She is used to disappointments like this. She is stronger than even me. But I mourn for her and the hundreds of others that fall in her bucket. She is not alone.

For MYX to become accredited, we would have to become just like a traditional university. We would need all of our students to be degree seekers (even if the ROI is terrible!), we would need to have certain numbers of instructional hours, we would need to become the problem instead of the solution.

The fact that Callie can take out 1,000s of government student loans to go to her local community college with a 19% graduation rate, but can’t come to MYX with a 100% graduation rate, community and support, is just another example of the unfair qualities of the world. 

Jacob said by just putting this in writing it will make a difference.

I know he is wrong, but a promise is a promise. 

If you can’t trust yourself, who can you trust?

I’m realizing that the narrative in my head is not quite complete. Nope. That is not even a fair description. It is totally inaccurate.

When reading THIS. It was like I was reading someone else’s story. My eyes rapt with this stranger’s tragedy. Turns out depressive people like tragedies.

Note: I have NOT watched the Hands Maid Tale. Oh, I want to, but thank you blog for that warning.

Reading that post was like learning this story for the first time. Huh? How does that make sense? Didn’t I experience it?! 

I mean I know those things happened, but I don’t remember them like that at all.  I forgot that these events even occurred in the same day. That all of that happened within 18 hours. That Jacob had surgery and a blood transfusion in one day with two separate trips to the hospital. You would think that would be something a mother would remember?! I don’t even remember having to hold him down against his will, the kicking, the screaming. Most of my memories are of Jacob walking himself in, sitting on the table, and asking when the sleepy medicine starts. 

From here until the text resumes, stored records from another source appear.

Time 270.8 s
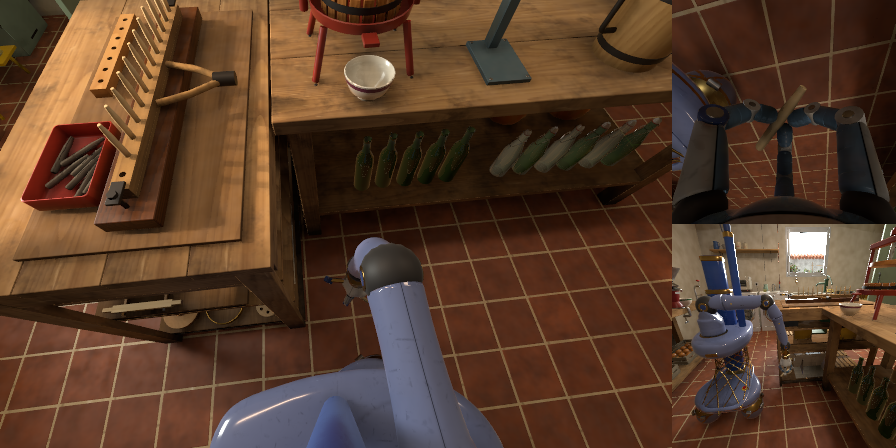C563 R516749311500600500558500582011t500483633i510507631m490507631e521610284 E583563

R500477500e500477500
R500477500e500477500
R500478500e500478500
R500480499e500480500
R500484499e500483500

Over the last two years I even told myself a little lullaby. I reminded myself that I never had to do something against Jacob’s will. How lucky am I.  I had seen so many other parents have to. But yet that inner mantra…isn’t quite true.

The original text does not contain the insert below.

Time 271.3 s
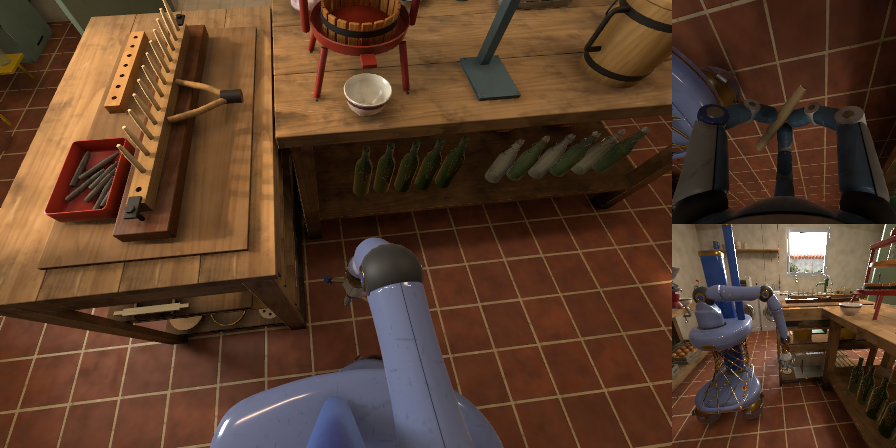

Oddly, I do recall the man almost dropping a hammer on Jacob’s head. I remember that vividly. I can even see the person’s face. I remember screaming. Pushing them out the door as they screamed at me in Spanish. 

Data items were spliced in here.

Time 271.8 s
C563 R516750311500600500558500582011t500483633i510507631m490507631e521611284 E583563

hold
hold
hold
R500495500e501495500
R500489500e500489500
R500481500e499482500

I know this writer is telling the truth.

It seems it’s me who has been making stories of my story.

But why?

I wonder if that is a me thing?

But looking at research it seems to be an us thing. Trauma or not, our memories are highly impressionable and completely inaccurate. Our brains are not recorders, they are analyzers. They don’t play back a movie, but rather play an episode of Siskel and Ebert. You get to watch the movie with a specific lens (good/bad) through a few snippets of the film that may not even be in chronological order.

I’m with you Ebert. Siskel you got this one wrong. Two thumbs down all the way.

So if its all bullshit…what does that mean? If you rest your identity on a tale, is life just that a tale?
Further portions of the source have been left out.